LCA and embodied carbon
Life Cycle Assessments, or LCAs, measure the environmental impacts (including embodied carbon) of materials we use, including the energy used to extract it to the emissions caused by its demolition.
In a typical code building with a 60 year lifespan, the operational carbon is a larger contributor to carbon emissions. When we look at a high performance project, the embodied carbon starts to be a larger portion of the overall percent of emissions. However, we know that there is a time value to carbon. The Intergovernmental Panel on Climate Change (IPCC) issued a report that states we need to drastically cut carbon emissions by 2030 if we are to meet the Paris Agreement. If we use this initial embodied carbon lens, then embodied carbon emissions far outweigh operational; illustrating the importance that we must consider both the operational carbon and embodied carbon when designing.
We recommend evaluating your facades with this time value of carbon lens (Initial Carbon lifespan) in this tool but give you the option of using a typical 60-year lifespan as well.
How to use this tool
Kaleidoscope is designed to supplement, not replace, whole-building LCA in early design phases. It is meant to be a reference for order of magnitude of early LCA decisions allowing designers to quickly compare the embodied carbon impacts of various standard building systems and design options.
This tool compares typical industry building systems in an apples-to-apples manner by using the same module and system boundary for each building system. Tally was used to generate the LCA analysis.
Multiple lenses are available to view the data. One lens is removing Module D, or the LCA impacts associated with reuse potential outside the system boundary. We suggest removing Module D due to the uncertainty of the end of life of materials. As well as when we take into account the time value of carbon, and view data for only the initial carbon, the product will ideally still have a useable lifespan. For the 60 year lifespan we give you the choice to include Module D, as it is optional in American ISO LCA standards.
The “All Impacts” graph shows all environmental impacts in one graph using weighting per the impact category’s importance1. While global warming potential is the most crucial to combat climate change, it is important to consider other environmental impacts.
- Global Warming Potential………….. 54%
- Non-Renewable Energy Demand… 18%
- Eutrophication Potential…………….. 11%
- Smog Creation Potential…………….. 7%
- Acidification Potential…………………. 6%
- Ozone Depletion Potential…………… 4%
The envelope system boundary accounts for apples-to-apples by using the same module (4’x14’), structure (not included, except if additional steel is needed needed, such as a shelf angle for masonry veneer systems), wall backup from interior drywall to air/vapor barrier, detailing strategy using thermal breaks, and most importantly the same R-value (IBC code minimum R-15.625). THERM was used to verify the R-value of each system.

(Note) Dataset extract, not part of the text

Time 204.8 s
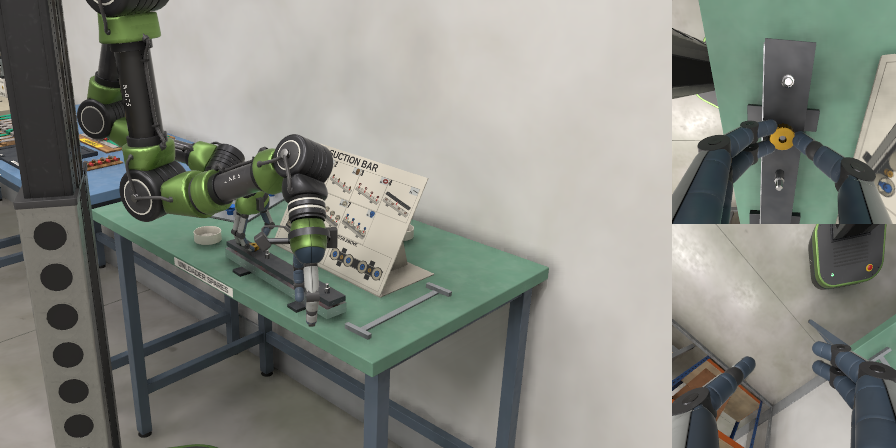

All flooring assemblies use a 10’x10′ system boundary, and includes the floor finish and any underlayments if necessary. It does not include the structural floor slab. An additional lens is provided to view the data based on compliance with Payette’s Material Health Policy.
All ceiling assemblies use a 4′ x4′ system boundary, studied from the center of the ceiling module. It includes the finish materials and all support systems. It does not include the structural slab. An additional lens is provided to view the data based on compliance with Payette’s Material Health Policy.
1 Environmental Impact Importance (%) by Voting Interest and Time Horizon Source: Life Cycle Impact Assessment Weights to Support Environmentally Preferable Purchasing in the United States; Environmental Science and Technology, Gloria, Lippiatt, & Cooper.